Dive Brief:
- San Francisco-based startup VCV.AI announced Thursday that it raised $1.7 million from investors — including angel investor Masahiro Takeshima of Indeed — to continue developing its face and voice recognition technology powered by artificial intelligence (AI). VCV said it aims to develop AI-powered tech that can automatically screen job candidates.
- The company said that the technology is an example of "robo-recruitment" that can eliminate bias in hiring and make the process "more fair and efficient for everyone involved."

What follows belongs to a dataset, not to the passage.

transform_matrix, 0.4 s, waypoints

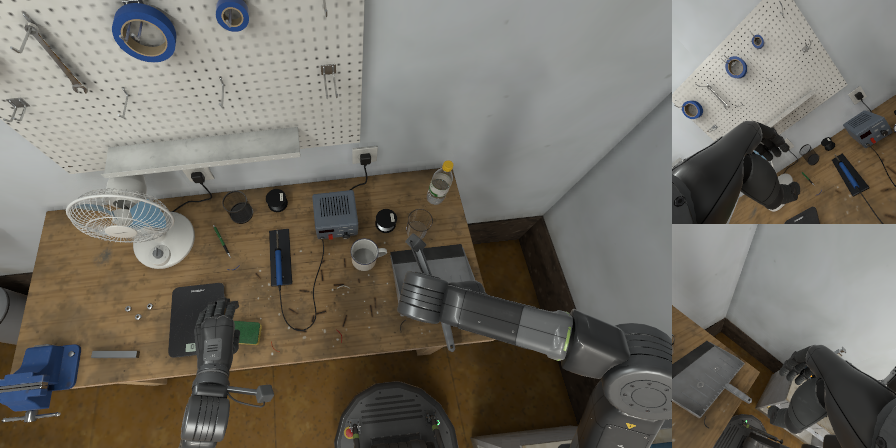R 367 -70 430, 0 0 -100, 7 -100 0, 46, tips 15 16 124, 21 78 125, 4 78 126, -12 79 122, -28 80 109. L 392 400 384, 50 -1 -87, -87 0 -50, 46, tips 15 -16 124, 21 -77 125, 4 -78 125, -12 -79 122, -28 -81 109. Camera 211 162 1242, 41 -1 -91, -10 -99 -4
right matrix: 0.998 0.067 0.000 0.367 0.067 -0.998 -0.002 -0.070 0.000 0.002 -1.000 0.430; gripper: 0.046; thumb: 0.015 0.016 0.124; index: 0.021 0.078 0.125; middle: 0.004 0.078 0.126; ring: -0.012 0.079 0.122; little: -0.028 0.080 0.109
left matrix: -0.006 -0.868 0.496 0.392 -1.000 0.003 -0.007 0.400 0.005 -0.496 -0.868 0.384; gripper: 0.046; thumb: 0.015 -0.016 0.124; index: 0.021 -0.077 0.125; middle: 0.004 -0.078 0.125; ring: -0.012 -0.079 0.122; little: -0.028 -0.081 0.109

- VCV said PwC, L’Oreal, Citibank and Mars already its technology to automate some aspects of the recruiting process.
Dive Insight:
Technology that streamlines, accelerates and removes bias in recruiting may well be the next frontier for talent tech. Innovative companies are already looking to the next set of solutions to further advance sourcing while cutting time-to-hire and costs — especially now that talent is emerging as a top risk for organizations, according to a recent Gartner study.
"Technology has transformed so many industries and workflows, yet far too often, hiring remains behind the curve. In my decade working in human resources, I’ve seen firsthand not just the challenges of hiring, but how outdated and inefficient the process often is," Arik Akverdian, founder and CEO of VCV.AI, said in a statement. "But AI can improve and streamline the hiring process, while also helping to remove corrosive biases that all humans have. There’s no reason technological innovation shouldn’t transform this area of business — especially considering human talent is an organization’s most important asset."
But questions about facial-recognition technology's reliability remain. Untrained AI could easily misclassify people and keep qualified individuals out of work or other opportunities, a World Economic Forum report stated last year. Even poorly trained algorithms could devastate diversity and inclusion initiatives, Candi Castleberry Singleton, Twitter's VP of diversity, partnership strategy and engagement, noted at Workhuman 2019. Once an algorithm makes an uncorrected mistake, it will double down on that mistake until the effects are noticeable by human operators — and by then, damage may already be done. To that end, HR must be wary of the risks when adding AI to its toolbox.